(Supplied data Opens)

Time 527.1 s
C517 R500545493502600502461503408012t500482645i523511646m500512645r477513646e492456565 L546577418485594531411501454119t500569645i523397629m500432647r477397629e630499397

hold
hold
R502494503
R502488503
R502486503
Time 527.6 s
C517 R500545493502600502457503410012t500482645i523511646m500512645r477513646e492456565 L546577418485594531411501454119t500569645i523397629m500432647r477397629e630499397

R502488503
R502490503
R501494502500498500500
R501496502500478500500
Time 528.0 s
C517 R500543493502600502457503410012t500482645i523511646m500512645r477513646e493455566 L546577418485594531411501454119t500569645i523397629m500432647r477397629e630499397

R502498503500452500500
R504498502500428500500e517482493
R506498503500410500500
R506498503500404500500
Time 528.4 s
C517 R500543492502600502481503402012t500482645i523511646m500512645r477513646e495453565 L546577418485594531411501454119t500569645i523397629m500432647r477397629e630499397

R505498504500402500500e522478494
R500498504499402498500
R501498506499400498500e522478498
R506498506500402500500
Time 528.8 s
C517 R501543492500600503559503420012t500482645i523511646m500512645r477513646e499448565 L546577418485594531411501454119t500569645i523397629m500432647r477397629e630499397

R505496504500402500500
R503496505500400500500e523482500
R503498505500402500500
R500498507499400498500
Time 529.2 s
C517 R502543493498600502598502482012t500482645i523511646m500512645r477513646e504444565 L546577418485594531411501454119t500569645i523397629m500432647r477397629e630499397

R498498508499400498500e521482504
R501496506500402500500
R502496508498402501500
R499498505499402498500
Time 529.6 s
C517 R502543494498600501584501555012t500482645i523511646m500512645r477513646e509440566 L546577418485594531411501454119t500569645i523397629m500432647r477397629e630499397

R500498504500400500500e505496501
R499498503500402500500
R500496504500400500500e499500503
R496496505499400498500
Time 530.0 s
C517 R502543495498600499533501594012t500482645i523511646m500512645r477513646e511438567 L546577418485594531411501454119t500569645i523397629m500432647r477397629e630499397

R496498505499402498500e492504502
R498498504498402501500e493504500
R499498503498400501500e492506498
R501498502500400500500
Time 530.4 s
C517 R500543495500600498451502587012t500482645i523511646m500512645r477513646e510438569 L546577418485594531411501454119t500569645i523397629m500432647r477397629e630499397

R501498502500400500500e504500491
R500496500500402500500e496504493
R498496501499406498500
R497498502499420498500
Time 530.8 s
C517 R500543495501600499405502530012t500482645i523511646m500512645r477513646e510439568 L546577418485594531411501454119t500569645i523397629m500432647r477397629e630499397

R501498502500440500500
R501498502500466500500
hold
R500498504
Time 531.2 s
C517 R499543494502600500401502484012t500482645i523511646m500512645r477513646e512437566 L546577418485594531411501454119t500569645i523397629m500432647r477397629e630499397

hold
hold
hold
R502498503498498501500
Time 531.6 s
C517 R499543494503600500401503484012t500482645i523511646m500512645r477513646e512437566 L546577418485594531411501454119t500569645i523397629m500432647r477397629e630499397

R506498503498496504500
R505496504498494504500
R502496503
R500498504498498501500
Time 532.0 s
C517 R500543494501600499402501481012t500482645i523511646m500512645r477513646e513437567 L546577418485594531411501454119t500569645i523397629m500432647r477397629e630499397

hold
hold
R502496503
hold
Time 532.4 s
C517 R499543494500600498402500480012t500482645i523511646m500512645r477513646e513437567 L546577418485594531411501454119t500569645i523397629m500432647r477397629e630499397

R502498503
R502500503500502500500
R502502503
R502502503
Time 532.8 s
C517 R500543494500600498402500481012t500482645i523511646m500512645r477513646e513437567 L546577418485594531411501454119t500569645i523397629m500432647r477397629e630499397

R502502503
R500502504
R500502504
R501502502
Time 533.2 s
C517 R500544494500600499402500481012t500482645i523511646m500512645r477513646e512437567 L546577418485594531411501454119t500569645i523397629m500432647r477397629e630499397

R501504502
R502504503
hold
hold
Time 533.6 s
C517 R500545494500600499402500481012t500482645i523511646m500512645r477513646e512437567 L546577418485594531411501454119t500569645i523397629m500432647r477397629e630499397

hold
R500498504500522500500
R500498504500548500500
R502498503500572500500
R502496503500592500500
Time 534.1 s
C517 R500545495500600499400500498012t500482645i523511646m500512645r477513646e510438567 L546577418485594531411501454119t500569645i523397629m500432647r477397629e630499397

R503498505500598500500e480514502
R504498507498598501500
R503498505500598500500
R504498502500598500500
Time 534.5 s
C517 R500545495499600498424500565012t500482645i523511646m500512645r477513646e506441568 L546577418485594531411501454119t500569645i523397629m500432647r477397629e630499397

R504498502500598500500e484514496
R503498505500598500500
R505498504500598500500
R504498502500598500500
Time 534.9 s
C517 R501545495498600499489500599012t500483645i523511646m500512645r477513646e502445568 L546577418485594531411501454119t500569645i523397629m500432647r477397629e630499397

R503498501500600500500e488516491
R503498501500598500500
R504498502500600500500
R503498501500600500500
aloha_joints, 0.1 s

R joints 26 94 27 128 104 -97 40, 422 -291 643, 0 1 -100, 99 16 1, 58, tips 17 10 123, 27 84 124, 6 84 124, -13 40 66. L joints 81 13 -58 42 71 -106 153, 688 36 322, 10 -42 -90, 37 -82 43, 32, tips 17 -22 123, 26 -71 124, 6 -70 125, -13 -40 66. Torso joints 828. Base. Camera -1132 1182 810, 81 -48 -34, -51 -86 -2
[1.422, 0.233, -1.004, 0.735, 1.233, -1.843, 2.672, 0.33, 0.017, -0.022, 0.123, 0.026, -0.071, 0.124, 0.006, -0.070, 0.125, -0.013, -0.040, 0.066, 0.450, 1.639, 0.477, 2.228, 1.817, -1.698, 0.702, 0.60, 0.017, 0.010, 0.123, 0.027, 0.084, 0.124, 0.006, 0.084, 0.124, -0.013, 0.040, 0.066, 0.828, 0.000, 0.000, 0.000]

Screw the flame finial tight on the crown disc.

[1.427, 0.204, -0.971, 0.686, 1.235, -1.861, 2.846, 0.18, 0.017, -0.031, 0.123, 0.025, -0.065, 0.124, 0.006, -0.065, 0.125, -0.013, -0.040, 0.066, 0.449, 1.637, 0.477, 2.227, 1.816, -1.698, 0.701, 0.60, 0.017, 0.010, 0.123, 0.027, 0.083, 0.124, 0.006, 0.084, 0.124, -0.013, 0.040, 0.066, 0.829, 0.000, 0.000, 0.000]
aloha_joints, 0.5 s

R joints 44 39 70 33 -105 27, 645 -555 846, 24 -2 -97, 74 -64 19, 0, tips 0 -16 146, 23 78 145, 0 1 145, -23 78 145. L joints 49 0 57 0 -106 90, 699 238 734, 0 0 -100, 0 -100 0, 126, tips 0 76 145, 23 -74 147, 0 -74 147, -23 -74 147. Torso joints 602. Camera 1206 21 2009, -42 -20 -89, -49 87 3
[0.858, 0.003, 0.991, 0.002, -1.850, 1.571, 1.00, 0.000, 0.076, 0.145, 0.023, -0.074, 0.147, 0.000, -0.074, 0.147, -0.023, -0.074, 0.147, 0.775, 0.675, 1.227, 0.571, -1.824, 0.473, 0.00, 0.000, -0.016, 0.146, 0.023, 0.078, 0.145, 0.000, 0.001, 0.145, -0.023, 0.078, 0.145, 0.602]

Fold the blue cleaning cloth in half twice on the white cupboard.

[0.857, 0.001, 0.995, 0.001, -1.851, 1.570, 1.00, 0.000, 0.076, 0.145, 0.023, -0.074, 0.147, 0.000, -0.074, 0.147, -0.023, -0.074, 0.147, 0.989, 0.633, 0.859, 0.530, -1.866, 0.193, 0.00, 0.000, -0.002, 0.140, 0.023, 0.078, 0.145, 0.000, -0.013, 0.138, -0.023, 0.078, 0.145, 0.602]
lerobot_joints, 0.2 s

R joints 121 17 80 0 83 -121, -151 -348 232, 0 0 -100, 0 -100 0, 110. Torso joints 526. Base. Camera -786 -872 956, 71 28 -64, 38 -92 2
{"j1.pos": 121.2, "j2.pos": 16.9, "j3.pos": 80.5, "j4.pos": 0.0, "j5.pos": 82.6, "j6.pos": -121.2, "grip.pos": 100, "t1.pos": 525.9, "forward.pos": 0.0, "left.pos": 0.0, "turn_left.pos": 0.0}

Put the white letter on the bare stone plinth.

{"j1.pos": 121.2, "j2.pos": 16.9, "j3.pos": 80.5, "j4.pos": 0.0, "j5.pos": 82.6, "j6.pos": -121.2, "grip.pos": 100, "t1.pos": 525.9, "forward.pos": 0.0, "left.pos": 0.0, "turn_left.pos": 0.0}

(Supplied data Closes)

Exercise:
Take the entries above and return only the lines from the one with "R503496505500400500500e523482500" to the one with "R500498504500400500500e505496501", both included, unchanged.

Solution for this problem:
R503496505500400500500e523482500
R503498505500402500500
R500498507499400498500
Time 529.2 s
C517 R502543493498600502598502482012t500482645i523511646m500512645r477513646e504444565 L546577418485594531411501454119t500569645i523397629m500432647r477397629e630499397

R498498508499400498500e521482504
R501496506500402500500
R502496508498402501500
R499498505499402498500
Time 529.6 s
C517 R502543494498600501584501555012t500482645i523511646m500512645r477513646e509440566 L546577418485594531411501454119t500569645i523397629m500432647r477397629e630499397

R500498504500400500500e505496501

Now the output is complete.